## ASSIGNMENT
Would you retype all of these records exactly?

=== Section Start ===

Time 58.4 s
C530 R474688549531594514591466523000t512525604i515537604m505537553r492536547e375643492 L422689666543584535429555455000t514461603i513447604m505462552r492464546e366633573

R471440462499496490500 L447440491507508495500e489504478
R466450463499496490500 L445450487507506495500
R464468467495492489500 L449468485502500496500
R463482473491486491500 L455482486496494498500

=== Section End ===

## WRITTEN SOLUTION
Time 58.4 s
C530 R474688549531594514591466523000t512525604i515537604m505537553r492536547e375643492 L422689666543584535429555455000t514461603i513447604m505462552r492464546e366633573

R471440462499496490500 L447440491507508495500e489504478
R466450463499496490500 L445450487507506495500
R464468467495492489500 L449468485502500496500
R463482473491486491500 L455482486496494498500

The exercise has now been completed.